TASIKMALAYA, || Institut Nahdlatul Ulama Tasikmalaya (INUTAS) meluncurkan program pengabdian masyarakat terpadu bertajuk INUTAS Impact, sebagai bentuk komitmen nyata kampus hijau ini dalam menghadirkan perubahan positif di tengah masyarakat. Peluncuran yang berlangsung hangat di Restoran Kampung Kecil Tasikmalaya, Sabtu (25/10/2025), menjadi tonggak awal sinergi besar lintas jurusan di lingkungan INUTAS.
Program INUTAS Impact melibatkan kolaborasi lima program studi unggulan, yakni Pendidikan Agama Islam (PAI), Komunikasi dan Penyiaran Islam (KPI), Hukum Keluarga Islam (HKI), Manajemen Pendidikan Islam (MPI), dan Ekonomi Syariah (Eksyar). Sinergi ini diarahkan untuk membangun dan memberdayakan masyarakat di Kelurahan Cipawitra, Kecamatan Mangkubumi, Kota Tasikmalaya.
Melalui pendekatan kolaboratif lintas disiplin, INUTAS Impact menargetkan terwujudnya transformasi sosial berkelanjutan, yang difokuskan pada penguatan literasi digital, pemberdayaan ekonomi syariah, peningkatan mutu pendidikan, serta pembinaan keluarga harmonis dan religius.
Nama INUTAS Impact bukan sekadar simbol. IMPACT merupakan singkatan dari Integrated Movement for Promotion, Advancement, and Community Transformation, yang berarti Gerakan Terpadu untuk Kemajuan dan Transformasi Masyarakat. Filosofi ini mencerminkan tekad INUTAS untuk menjadi katalis perubahan sosial yang terpadu, kolaboratif, dan berorientasi pada hasil nyata.
Rektor INUTAS, Dr. H. Pepep Puad Muslim, M.Si., menyampaikan bahwa peluncuran INUTAS Impact bertepatan dengan peringatan Hari Santri Nasional, menjadikannya momen yang sarat makna. “Ini menjadi kado indah bagi INUTAS dan masyarakat Tasikmalaya. Bertepatan dengan Hari Santri, kami ingin menunjukkan karya nyata. INUTAS Impact adalah bukti bahwa santri dan akademisi bisa berkolaborasi menghadirkan perubahan positif,” ujarnya dengan penuh semangat.
Lebih lanjut, H. Pepep menegaskan bahwa INUTAS Impact merupakan bentuk nyata implementasi Tri Dharma Perguruan Tinggi, khususnya dalam aspek pengabdian kepada masyarakat yang relevan, berkelanjutan, dan memberikan dampak langsung.
Program ini juga mendapat apresiasi luas dari berbagai pihak, termasuk Camat Mangkubumi, yang menilai langkah INUTAS sebagai inovasi progresif di bidang sosial dan pendidikan. “Kami menyambut baik dan mendukung sepenuhnya INUTAS Impact.

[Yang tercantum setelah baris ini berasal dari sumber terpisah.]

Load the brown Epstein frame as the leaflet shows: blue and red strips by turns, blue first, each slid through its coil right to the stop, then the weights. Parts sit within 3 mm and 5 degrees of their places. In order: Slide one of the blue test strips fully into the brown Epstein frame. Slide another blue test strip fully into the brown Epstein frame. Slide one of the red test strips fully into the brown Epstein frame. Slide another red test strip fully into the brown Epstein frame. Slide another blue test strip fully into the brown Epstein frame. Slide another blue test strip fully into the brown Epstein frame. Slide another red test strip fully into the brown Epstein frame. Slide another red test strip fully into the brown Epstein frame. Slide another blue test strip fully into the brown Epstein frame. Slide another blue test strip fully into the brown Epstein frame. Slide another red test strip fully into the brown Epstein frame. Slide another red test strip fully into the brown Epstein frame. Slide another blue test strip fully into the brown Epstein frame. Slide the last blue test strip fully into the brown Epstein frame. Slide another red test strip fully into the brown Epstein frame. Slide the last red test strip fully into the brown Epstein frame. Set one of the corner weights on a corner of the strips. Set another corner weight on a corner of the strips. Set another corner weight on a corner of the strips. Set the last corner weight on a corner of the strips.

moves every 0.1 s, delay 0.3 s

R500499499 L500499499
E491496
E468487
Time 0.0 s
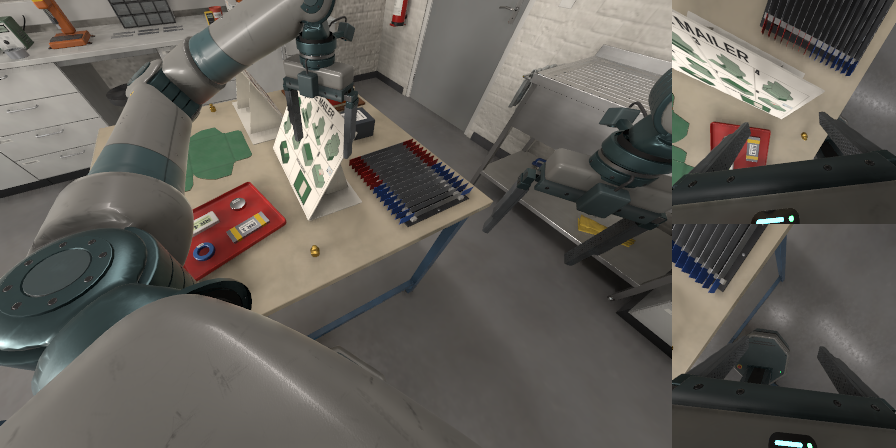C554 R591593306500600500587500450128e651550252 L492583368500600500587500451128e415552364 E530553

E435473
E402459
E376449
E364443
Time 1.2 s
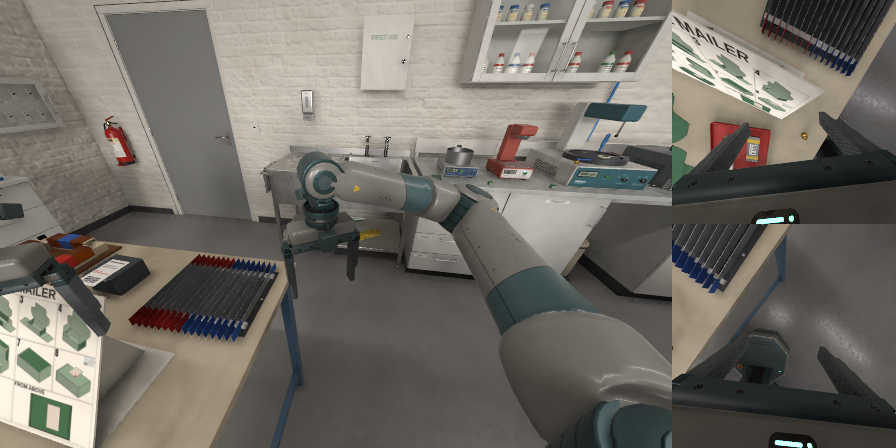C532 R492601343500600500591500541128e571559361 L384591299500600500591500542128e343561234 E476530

Program seperti ini sangat dibutuhkan karena menjembatani dunia akademik dengan kebutuhan masyarakat secara langsung,” ungkapnya.

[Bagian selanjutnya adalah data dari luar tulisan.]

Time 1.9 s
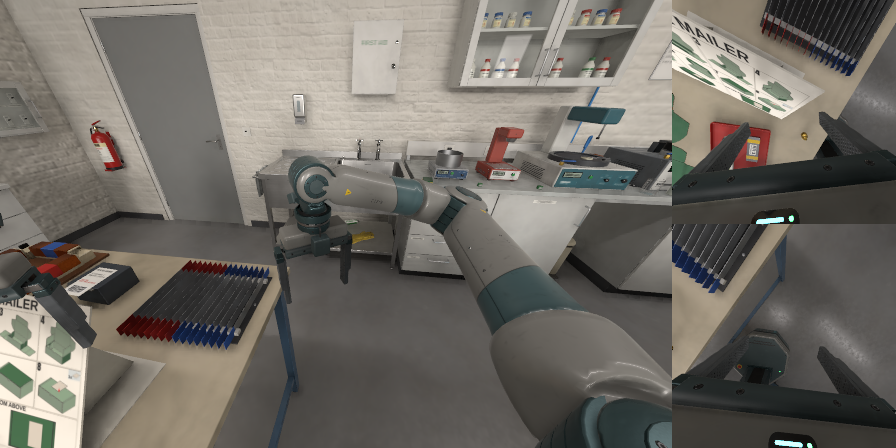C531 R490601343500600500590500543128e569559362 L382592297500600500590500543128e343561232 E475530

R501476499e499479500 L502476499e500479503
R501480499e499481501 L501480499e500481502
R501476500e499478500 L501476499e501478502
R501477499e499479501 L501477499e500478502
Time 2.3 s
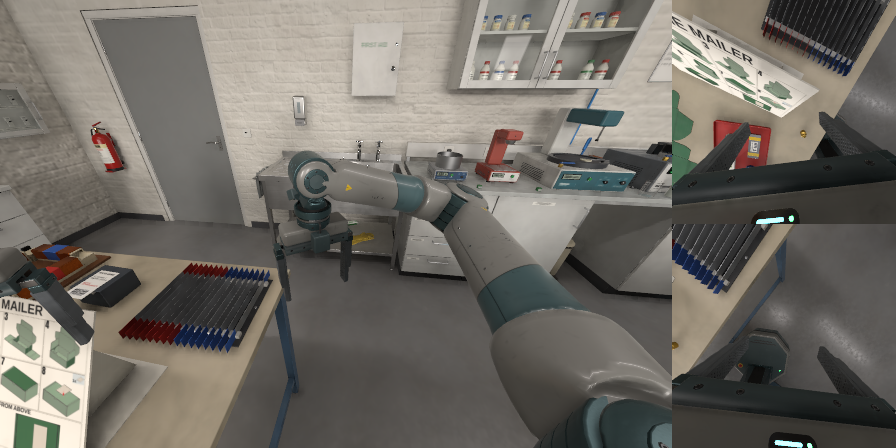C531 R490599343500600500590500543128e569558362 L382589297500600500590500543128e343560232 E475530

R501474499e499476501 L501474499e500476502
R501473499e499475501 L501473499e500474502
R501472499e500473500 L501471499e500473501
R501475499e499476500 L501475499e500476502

Dukungan serupa datang dari Pemerintah Kota Tasikmalaya. Perwakilan Pemkot, Dr. Andi, menegaskan kesiapan pemerintah daerah untuk bersinergi dalam mendukung gerakan tersebut. “INUTAS Impact sejalan dengan arah pembangunan Kota Tasikmalaya yang religius, produktif, dan berdaya saing. Kami berharap kiprah INUTAS dapat meluas ke seluruh wilayah kota,” ujarnya.

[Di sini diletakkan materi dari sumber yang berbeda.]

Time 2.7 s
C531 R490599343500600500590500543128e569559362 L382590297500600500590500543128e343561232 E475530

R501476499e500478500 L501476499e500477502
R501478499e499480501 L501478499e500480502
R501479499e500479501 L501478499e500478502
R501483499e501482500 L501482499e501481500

Dengan semangat kolaborasi, keberlanjutan, dan kebermanfaatan, INUTAS Impact diharapkan menjadi model pengabdian masyarakat berbasis sinergi multidisiplin yang mampu memperkuat peran perguruan tinggi dalam membangun masyarakat mandiri, berdaya, dan berkarakter.
Bukan hanya “impact” dalam nama, tetapi dampak nyata dari kampus menuju kampung, dari ilmu menuju amal, dan dari gagasan menuju pengabdian — menjadi bukti bahwa INUTAS hadir bukan sekadar mencerdaskan, tetapi juga menguatkan kehidupan sosial masyarakat.